First, prepare your knowledge base documents and create embeddings:
from langchain_openai import OpenAIEmbeddings
from langchain.text_splitter import RecursiveCharacterTextSplitter
from langchain_community.vectorstores import Chroma
from langchain_core.documents import Document
# Sample support documents (in production, load these from files or a database)
support_docs = [
Document(
page_content="""SmartWatch Pro Troubleshooting Guide:
Screen Flickering Issue: If your SmartWatch Pro screen flickers, first perform a soft reset
by holding the side button for 10 seconds. If flickering persists, check for software updates
in the companion app under Settings > Device > Check for Updates. A known issue in firmware
v2.1 caused flickering on certain units — update to v2.2 resolves this. If problems continue
after updating, contact support for a replacement evaluation within warranty period.""",
metadata={"source": "troubleshooting-guide", "product": "SmartWatch Pro"}
),
Document(
page_content="""Warranty Policy: TechGadget Inc. provides a 1-year limited warranty
on all SmartWatch models from the date of purchase. The warranty covers manufacturing defects
including screen malfunctions, battery issues, and sensor failures. Accidental damage, water
damage beyond rated specifications, and unauthorized repairs void the warranty. Customers must
provide proof of purchase for warranty claims. Replacement units are shipped within 3-5 business
days after claim approval.""",
metadata={"source": "warranty-policy", "product": "all"}
),
Document(
page_content="""Wireless Earbuds X2 Connection Guide:
To pair your Wireless Earbuds X2: 1) Place both earbuds in the charging case and close the lid.
2) Open the lid and press the pairing button on the case for 3 seconds until the LED flashes white.
3) On your phone, go to Bluetooth settings and select 'TechGadget-X2' from the list.
If connection fails, reset the earbuds by pressing the button for 10 seconds until the LED flashes
red, then try pairing again. Ensure your phone's Bluetooth is version 4.0 or higher.""",
metadata={"source": "earbuds-guide", "product": "Wireless Earbuds X2"}
),
Document(
page_content="""Return and Exchange Policy: Customers may return products within 30 days
of delivery for a full refund. Products must be in original packaging with all accessories.
A 15% restocking fee applies to opened electronics unless the return is due to a defect.
Exchanges for defective products are processed free of charge.

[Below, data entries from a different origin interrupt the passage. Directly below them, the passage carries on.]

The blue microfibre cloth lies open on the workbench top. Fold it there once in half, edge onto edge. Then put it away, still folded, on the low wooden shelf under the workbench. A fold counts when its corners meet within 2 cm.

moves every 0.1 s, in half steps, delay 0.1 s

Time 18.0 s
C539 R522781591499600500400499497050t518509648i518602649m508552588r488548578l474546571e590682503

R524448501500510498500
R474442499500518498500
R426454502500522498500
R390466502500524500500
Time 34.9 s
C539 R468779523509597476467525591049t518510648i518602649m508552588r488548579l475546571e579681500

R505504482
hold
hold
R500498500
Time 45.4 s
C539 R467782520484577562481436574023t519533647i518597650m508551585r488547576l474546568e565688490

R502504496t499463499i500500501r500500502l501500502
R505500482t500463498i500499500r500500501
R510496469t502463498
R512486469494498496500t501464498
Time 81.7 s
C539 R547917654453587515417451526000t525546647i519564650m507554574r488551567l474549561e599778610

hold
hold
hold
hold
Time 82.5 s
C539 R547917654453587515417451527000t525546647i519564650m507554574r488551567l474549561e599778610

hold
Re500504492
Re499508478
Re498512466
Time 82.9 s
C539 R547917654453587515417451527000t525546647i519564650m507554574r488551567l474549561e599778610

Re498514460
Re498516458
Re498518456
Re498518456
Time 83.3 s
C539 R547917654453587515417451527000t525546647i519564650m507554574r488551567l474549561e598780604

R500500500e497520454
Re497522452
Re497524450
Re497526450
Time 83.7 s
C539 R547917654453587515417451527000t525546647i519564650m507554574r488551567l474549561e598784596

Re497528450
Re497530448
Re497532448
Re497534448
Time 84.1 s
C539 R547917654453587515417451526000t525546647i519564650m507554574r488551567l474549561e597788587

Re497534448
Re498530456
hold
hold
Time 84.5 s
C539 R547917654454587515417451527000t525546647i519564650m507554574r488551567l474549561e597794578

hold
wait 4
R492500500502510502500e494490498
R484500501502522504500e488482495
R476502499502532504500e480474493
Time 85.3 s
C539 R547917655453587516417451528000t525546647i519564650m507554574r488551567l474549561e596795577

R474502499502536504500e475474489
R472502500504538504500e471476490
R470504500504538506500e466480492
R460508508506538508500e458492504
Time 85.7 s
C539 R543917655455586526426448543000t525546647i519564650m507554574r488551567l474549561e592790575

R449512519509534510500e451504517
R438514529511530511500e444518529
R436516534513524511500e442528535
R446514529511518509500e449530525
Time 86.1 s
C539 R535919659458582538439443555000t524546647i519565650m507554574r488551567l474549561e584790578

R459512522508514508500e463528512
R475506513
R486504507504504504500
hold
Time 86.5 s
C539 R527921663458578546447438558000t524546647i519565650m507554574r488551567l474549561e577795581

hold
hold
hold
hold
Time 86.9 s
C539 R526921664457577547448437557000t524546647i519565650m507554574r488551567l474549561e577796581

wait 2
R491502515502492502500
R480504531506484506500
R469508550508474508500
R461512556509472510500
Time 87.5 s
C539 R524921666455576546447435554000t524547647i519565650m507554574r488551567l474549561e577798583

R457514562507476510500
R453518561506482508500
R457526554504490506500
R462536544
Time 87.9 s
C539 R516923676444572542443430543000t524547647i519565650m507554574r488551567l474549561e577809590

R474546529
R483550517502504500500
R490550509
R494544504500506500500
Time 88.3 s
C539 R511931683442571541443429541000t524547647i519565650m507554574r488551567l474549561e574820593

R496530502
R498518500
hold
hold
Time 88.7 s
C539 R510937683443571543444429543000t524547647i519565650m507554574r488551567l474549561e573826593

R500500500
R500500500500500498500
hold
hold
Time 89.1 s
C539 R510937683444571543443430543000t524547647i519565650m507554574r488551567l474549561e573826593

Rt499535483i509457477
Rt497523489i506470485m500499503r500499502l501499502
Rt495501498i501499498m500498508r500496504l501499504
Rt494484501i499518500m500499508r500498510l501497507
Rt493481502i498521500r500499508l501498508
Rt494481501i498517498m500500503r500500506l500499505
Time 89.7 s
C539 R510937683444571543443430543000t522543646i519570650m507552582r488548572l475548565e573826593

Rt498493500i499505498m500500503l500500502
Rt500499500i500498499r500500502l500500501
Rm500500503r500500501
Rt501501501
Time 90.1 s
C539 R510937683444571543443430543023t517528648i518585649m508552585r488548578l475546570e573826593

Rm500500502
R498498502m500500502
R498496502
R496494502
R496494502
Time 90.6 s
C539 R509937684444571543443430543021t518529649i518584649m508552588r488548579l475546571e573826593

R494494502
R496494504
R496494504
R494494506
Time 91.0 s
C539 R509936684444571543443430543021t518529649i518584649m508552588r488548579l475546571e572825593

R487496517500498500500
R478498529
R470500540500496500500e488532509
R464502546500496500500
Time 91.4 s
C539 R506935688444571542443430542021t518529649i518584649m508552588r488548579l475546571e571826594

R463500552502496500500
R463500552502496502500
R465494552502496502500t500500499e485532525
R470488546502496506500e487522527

Return shipping is free for
defective items; customers pay return shipping for change-of-mind returns.""",
metadata={"source": "return-policy", "product": "all"}
),
]
# Split documents into smaller chunks for better retrieval
text_splitter = RecursiveCharacterTextSplitter(
chunk_size=500,
chunk_overlap=50,
separators=["\n\n", "\n", ". ", " ", ""]
)
split_docs = text_splitter.split_documents(support_docs)
# Create embeddings and store in Chroma vector database
embeddings = OpenAIEmbeddings(model="text-embedding-3-small")
vectorstore = Chroma.from_documents(
documents=split_docs,
embedding=embeddings,
collection_name="support_knowledge_base",
persist_directory="./support_db" # persists to disk for reuse
)
# Create a retriever that fetches relevant documents
retriever = vectorstore.as_retriever(
search_type="similarity",
search_kwargs={"k": 3} # retrieve top 3 most relevant chunks
)
Now integrate the retriever into your chain. LangChain provides convenient factory functions for creating RAG chains:
from langchain_core.runnables import RunnablePassthrough
from langchain_core.output_parsers import StrOutputParser
# Format retrieved documents into a single context string
def format_docs(docs):
return "\n\n".join(f"Source ({doc.metadata.get('source', 'unknown')}):\n{doc.page_content}" for doc in docs)
# RAG prompt that instructs the LLM to use retrieved context
rag_prompt = ChatPromptTemplate.from_messages([
("system", """You are a knowledgeable customer support agent for TechGadget Inc.
Use ONLY the following retrieved support documentation to answer the customer's question.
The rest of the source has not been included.